The current crisis could cause demand destruction in the industry and the power sector as companies shut down or there is an extra push for decarbonisation. At the same time, the high prices are likely to accelerate the recovery of US gas production. The latest Short-Term Energy Outlook of the US Energy Information Administration projects a recovery of US gas production to above pre-COVID-19 levels by December 2022. This is 7% higher than the projection in January 2021, pointing to the strong positive impact of higher prices on supply. Higher production from the US would contribute to easing prices. Russia will continue to be a wild card. If geopolitical tensions with the EU and NATO do not subside and there is a sharp reduction in exports to Europe, there will be little to stop a repetition of the crisis next winter. A worrying clue for this negative scenario is the forward price of the Dutch virtual trading hub benchmark for January 2023, which has increased strongly in the last weeks of December 2021, suggesting that market players are pricing in a deterioration of Russia-EU gas relations.
Lessons learned
The 2021 energy crisis has clearly demonstrated that the energy transition is not the problem but the solution. The efforts to promote the role of natural gas as a cheap and reliable bridge fuel for a low-carbon transition are failing.
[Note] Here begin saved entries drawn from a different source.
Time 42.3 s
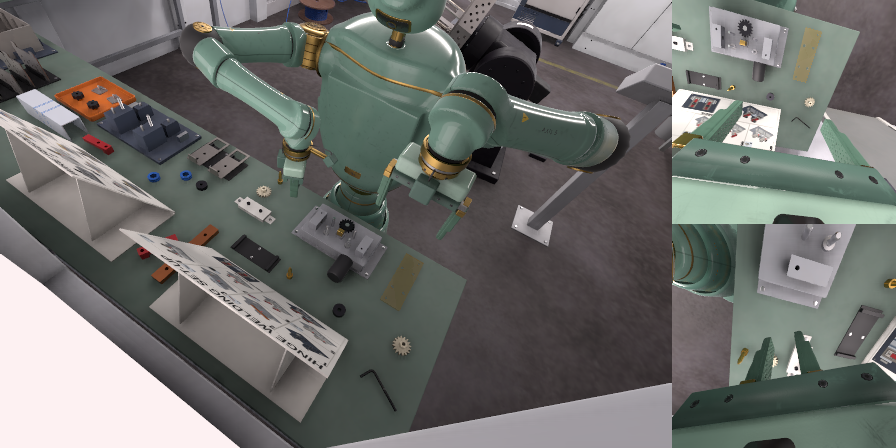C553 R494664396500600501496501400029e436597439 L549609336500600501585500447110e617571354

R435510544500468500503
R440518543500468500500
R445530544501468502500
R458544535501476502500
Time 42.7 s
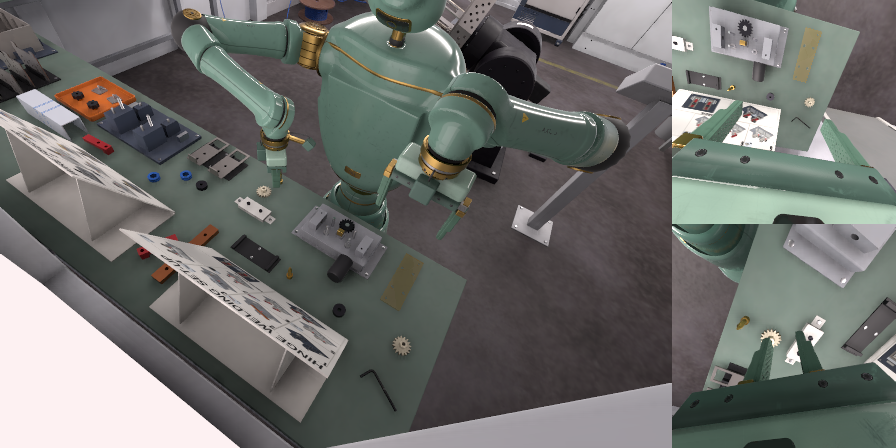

The need to promote accelerated fossil fuel phase out and a shift to renewables-based electrification is clearer than ever. The longer gas prices remain high, the faster the shift to alternative energy sources will be. Decarbonizing energy markets will also deliver a blow to Russia’s ambition to increase its economic and political influence in Europe. Hence, there is an urgent need to simultaneously strengthen gas supply diversification efforts, the completion of European gas markets’ integration and the decarbonisation of electricity supply making Europe more energy secure and resilient to future market volatility. To overcome the political fallout from the current energy crisis and the spectre of energy outages in the winter would require strong political will to power through necessary reforms that will switch the gears of the green energy transition in Europe.